Natural gaps in timeseries observations
See original GitHub issueI have hourly energy observations taken during business days only. So 120 hrs per week, not 168. With Sat and Sun missing always and holidays as well. Seasonality is daily, weekly, yearly.
Was trying to follow samples and use TimeSeries.from_dataframe with default settings. I got a lot of NaNs inserted into DateTimeIndex, that matches pandas.asfreq('H')
behaviour. So with train/test split train, val = series.split_before(pd.Timestamp('20200101'))
I receive
len(data[:'20200101']), len(train), len(data['20200101':]), len(val)
(11856, 17328, 5904, 9480)
data['20200101':]['load']
dt_iso
2020-01-09 00:00:00 801.0410
2020-01-09 01:00:00 790.4990
2020-01-09 02:00:00 770.1160
2020-01-09 03:00:00 770.8910
2020-01-09 04:00:00 774.4680
...
2021-01-29 19:00:00 1,026.1950
2021-01-29 20:00:00 1,007.2650
2021-01-29 21:00:00 990.8280
2021-01-29 22:00:00 953.9190
2021-01-29 23:00:00 904.5980
Name: load, Length: 5904, dtype: float64
val['load']
load
date
2020-01-01 00:00:00 nan
2020-01-01 01:00:00 nan
2020-01-01 02:00:00 nan
2020-01-01 03:00:00 nan
2020-01-01 04:00:00 nan
... ...
2021-01-29 19:00:00 1,026.1950
2021-01-29 20:00:00 1,007.2650
2021-01-29 21:00:00 990.8280
2021-01-29 22:00:00 953.9190
2021-01-29 23:00:00 904.5980
[9480 rows x 1 columns]
Freq: H
So one can see that data has exploded with NaNs.
Obviously darts.utils.statistics.plot_acf()

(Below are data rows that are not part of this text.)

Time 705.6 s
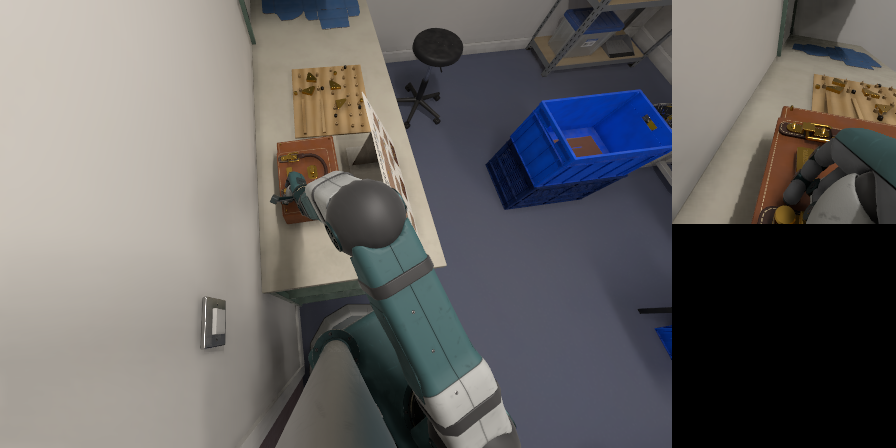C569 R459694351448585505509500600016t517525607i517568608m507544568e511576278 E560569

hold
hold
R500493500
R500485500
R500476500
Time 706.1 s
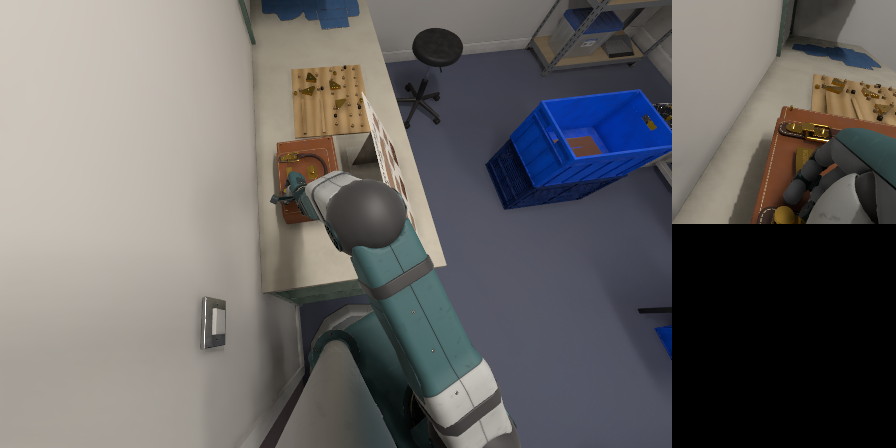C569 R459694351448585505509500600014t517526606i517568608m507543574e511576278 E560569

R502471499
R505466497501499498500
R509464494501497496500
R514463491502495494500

and a darts.utils.statistics.check_seasonality()
do not work with NaNs.
plot_acf()
gets me a straight line at zero, where should be AR lags up until 192.
check_seasonality()
reports
[2021-03-05 17:39:16,120] INFO | darts.utils.statistics | The ACF has no local maximum for m < max_lag = 24.

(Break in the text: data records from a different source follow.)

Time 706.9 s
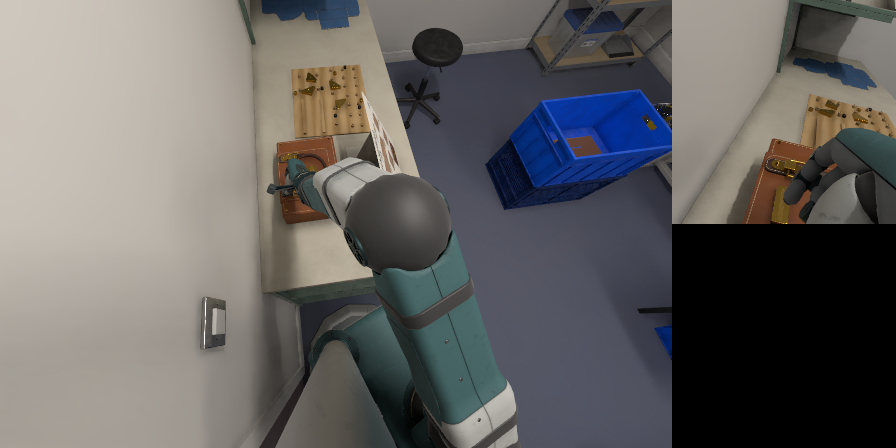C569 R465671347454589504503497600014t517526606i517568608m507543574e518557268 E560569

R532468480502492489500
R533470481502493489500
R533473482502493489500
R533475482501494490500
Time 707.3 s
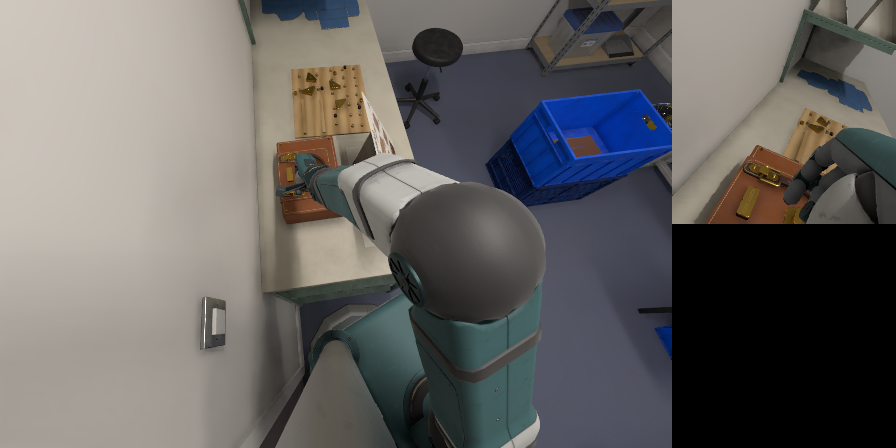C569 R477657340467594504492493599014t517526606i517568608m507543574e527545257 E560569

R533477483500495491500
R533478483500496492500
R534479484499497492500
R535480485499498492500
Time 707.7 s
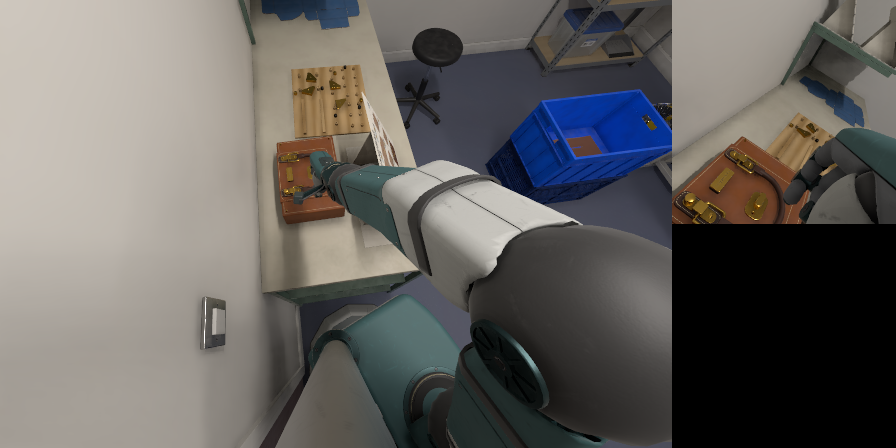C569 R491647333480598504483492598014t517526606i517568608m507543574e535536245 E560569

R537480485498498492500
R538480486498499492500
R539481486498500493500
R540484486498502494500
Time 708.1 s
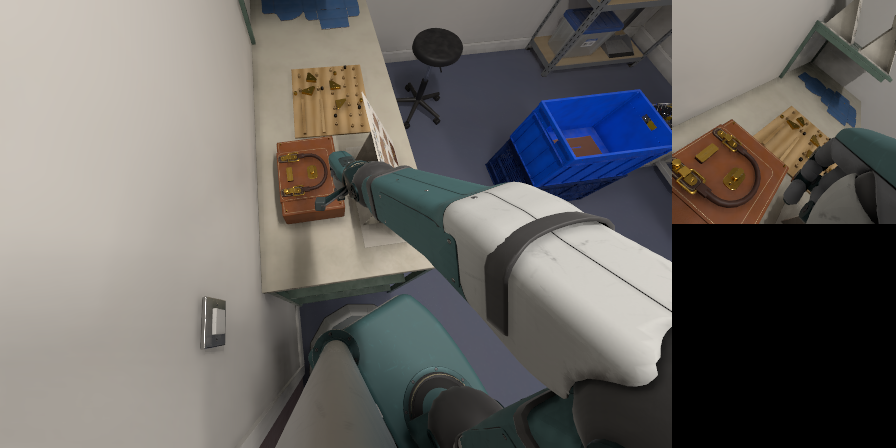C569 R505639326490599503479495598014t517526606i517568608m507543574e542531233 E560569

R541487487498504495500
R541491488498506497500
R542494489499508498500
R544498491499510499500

If I supply fill_missing_dates=False
for the TimeSeries.from_dataframe():
series = TimeSeries.from_dataframe(data, time_col='date', value_cols=['load'], fill_missing_dates=False)
I get Could not infer frequency. Are some dates missing? Try specifying 'fill_missing_dates=True'
With freq='H'
parameter to function above no luck also. The same loophole as with pandas DateTimeIndex with freq=‘H’
In statsmodels Sarimax models I was able to overcome datetime freq warning by converting index to PeriodIndex which supports gaps.
data.index = pd.DatetimeIndex(data.index).to_period('H')
Please advise what are my options with Darts to be able to work with time series data with natural gaps?
Thanks a lot in advance for the attention.
P.S. Some pictures to illustrate time series and gaps
Issue Analytics
- State:
- Created 3 years ago
- Comments:12 (4 by maintainers)
Have you tried using a business day frequency (“B”) ?
Hi @hrzn @rmk17 , has this issue been take care of in the latest Darts please? I am also finding it very difficult to read a dataframe that has natural gaps into a TimeSeries object. Imputation on weekends do not make business sense. Is there a way we can tell TimeSeries to ignore the gaps? Pandas is able to look away at the gaps, I am sure Darts can too? Using ‘B’ as the business days also do not help BTW. Many thanks for loking.